In Medio Oriente, Stati Uniti e Israele hanno attaccato l'Iran due volte, ancora in chiara violazione del diritto internazionale. I leader europei, inizialmente vergognosamente vaghi sulla legalità, alla fine lo hanno ammesso. Non c'è mai stato alcun dubbio su chi detenesse il potere: gli Stati Uniti, la principale superpotenza militare mondiale, insieme a Israele, che cercava di affermarsi come egemone regionale, hanno colpito l'Iran – un paese indebolito da proteste interne e da un'ondata di repressione senza precedenti. Benjamin Netanyahu ha convinto Trump che un'ultima spinta avrebbe fatto crollare la Repubblica Islamica come un castello di carte.
Quattro mesi dopo, gli Stati Uniti e lo stesso regime iraniano – ora più giovane, più militarista e più intransigente – hanno concordato un memorandum d'intesa (MoU) che ha riaperto lo Stretto di Hormuz. Il MoU riconosce di fatto il controllo iraniano dello stretto, prevede la ripresa del flusso dei suoi beni congelati e sospende temporaneamente le sanzioni sul petrolio mentre riprendono i negoziati nucleari. Questo è stato il miglior accordo che Trump potesse ottenere, ma non è stato un buon accordo per gli Stati Uniti o per Israele – e le critiche in entrambi i paesi stanno crescendo. Tuttavia, ciò non cambia il riconoscimento implicito nel MoU che il più forte non ha vinto.
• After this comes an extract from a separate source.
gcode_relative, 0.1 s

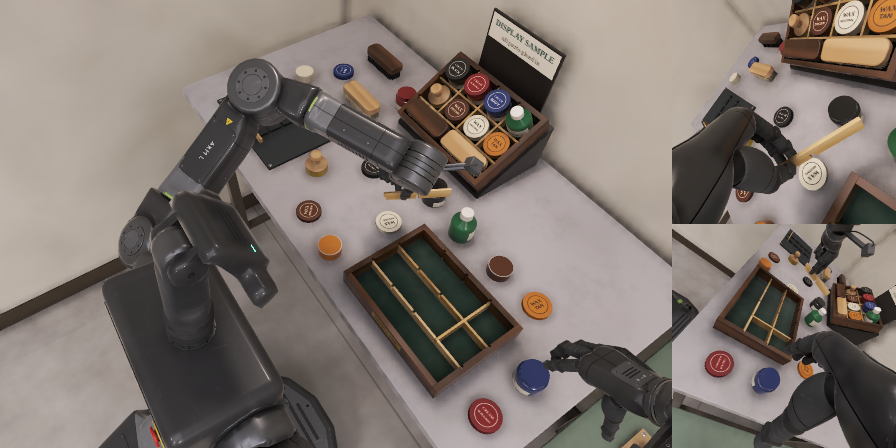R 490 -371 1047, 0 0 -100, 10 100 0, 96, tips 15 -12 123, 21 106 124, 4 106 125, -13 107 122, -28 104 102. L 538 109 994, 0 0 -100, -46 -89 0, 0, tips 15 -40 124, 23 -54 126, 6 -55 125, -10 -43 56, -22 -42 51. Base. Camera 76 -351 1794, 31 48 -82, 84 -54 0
Queste due guerre sono entrambe gravi violazioni del diritto internazionale e mostrano che anche coloro che sono al vertice della catena alimentare possono fallire.
L'Europa – che è stata al fianco di Kiev e del diritto internazionale mentre flirtava ipocritamente con l'abbandono di quest'ultimo in Medio Oriente – coglierà questo momento per riaffermare il suo impegno verso le norme internazionali? Ci sono due segnali incoraggianti.
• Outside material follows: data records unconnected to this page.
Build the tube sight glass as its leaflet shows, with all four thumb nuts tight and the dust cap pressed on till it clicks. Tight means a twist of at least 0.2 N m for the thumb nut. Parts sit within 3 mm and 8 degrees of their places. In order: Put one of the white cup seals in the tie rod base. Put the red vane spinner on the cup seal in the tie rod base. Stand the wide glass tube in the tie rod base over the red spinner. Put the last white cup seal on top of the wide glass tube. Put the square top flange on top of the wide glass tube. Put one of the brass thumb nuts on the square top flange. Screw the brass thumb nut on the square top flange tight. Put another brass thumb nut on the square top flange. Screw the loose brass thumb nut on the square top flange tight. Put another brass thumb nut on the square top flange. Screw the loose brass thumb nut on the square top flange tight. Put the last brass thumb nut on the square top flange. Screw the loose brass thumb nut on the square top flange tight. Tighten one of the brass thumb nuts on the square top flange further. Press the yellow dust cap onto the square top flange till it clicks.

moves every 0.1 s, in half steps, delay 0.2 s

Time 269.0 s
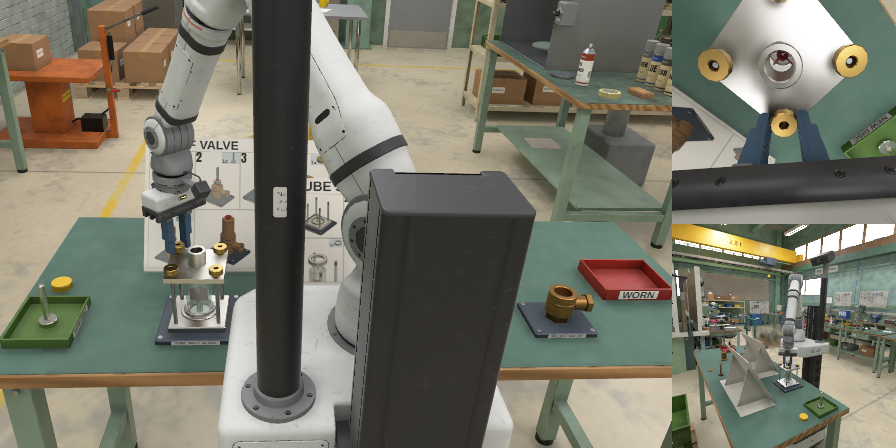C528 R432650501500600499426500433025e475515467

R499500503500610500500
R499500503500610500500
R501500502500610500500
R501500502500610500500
Una coalizione di circa 40 paesi, guidata da Francia e Regno Unito, ha messo insieme una task force da inviare nello Stretto di Hormuz per sminare e garantire la sicurezza della via d'acqua per la navigazione. Questa iniziativa mostra la volontà dell'Europa di svolgere un ruolo attivo e costruttivo. Rianima gli istinti multilaterali dell'Europa coinvolgendo un ampio gruppo di paesi non direttamente coinvolti nei combattimenti. Chiarisce inoltre che qualsiasi dispiegamento sarebbe basato sul diritto internazionale e coordinato con tutti gli stati costieri, a cominciare dall'Iran.
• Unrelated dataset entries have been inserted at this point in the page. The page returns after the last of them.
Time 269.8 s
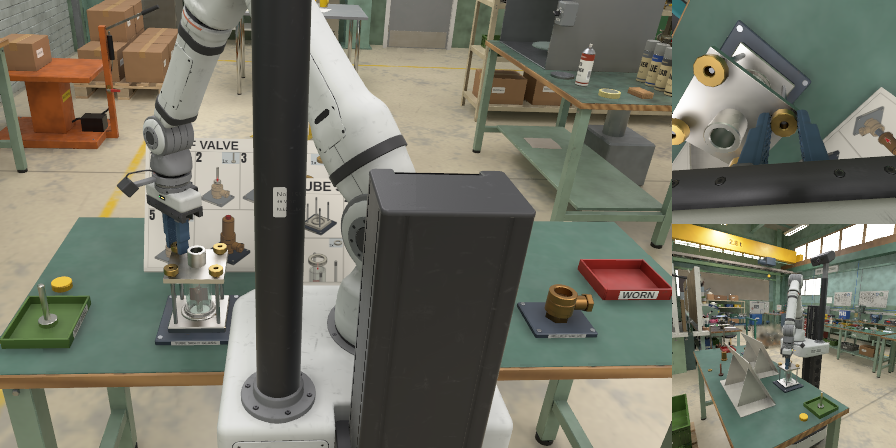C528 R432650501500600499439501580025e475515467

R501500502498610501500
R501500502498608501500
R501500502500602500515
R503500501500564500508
L'operazione probabilmente non andrà avanti. Proprio come la "coalizione dei volenterosi" per schierare una forza di rassicurazione in Ucraina dopo un cessate il fuoco, l'ipotetica coalizione di Hormuz riguarda principalmente la gestione degli Stati Uniti – è un segnale a Washington che, mentre i governi europei non erano disposti a combattere nella guerra, sono pronti ad aiutare a garantire la pace. Ma Trump ha chiarito di non essere interessato alle aperture europee, come ha ripetuto al vertice del G7 a Evian. Soprattutto, l'Iran respinge l'idea di navi da guerra europee nello stretto. Senza il consenso di Teheran, ammettono gli europei, non ci sarà alcuna operazione.
Una seconda iniziativa europea – molto più concreta e utile – ha preso forma silenziosamente, sotto traccia. La Norvegia, che ha forti credenziali politiche in Medio Oriente (avendo chiaramente condannato... Fin dall'inizio, un paese come la Spagna, che si è opposto alla guerra, ha sia credibilità che competenza nel diritto del mare. La Convenzione delle Nazioni Unite sul diritto del mare (UNCLOS) è stata ratificata dalla maggior parte dei paesi, con poche eccezioni come Stati Uniti, Israele e Iran. La buona notizia è che, sebbene Stati Uniti e Iran non siano parti dell'UNCLOS, entrambi vogliono rispettarne le regole nello Stretto. La Norvegia ha quindi fornito preziosi consigli legali a Iran, Oman e ai mediatori di Pakistan e Qatar, assicurando che qualsiasi accordo post-stretto segua il principio fondamentale dell'UNCLOS: la libertà di navigazione. È attraverso questo tipo di contributo silenzioso, morbido e guidato dalla domanda che gli europei possono ricostruire la loro credibilità e svolgere un ruolo utile nella regione.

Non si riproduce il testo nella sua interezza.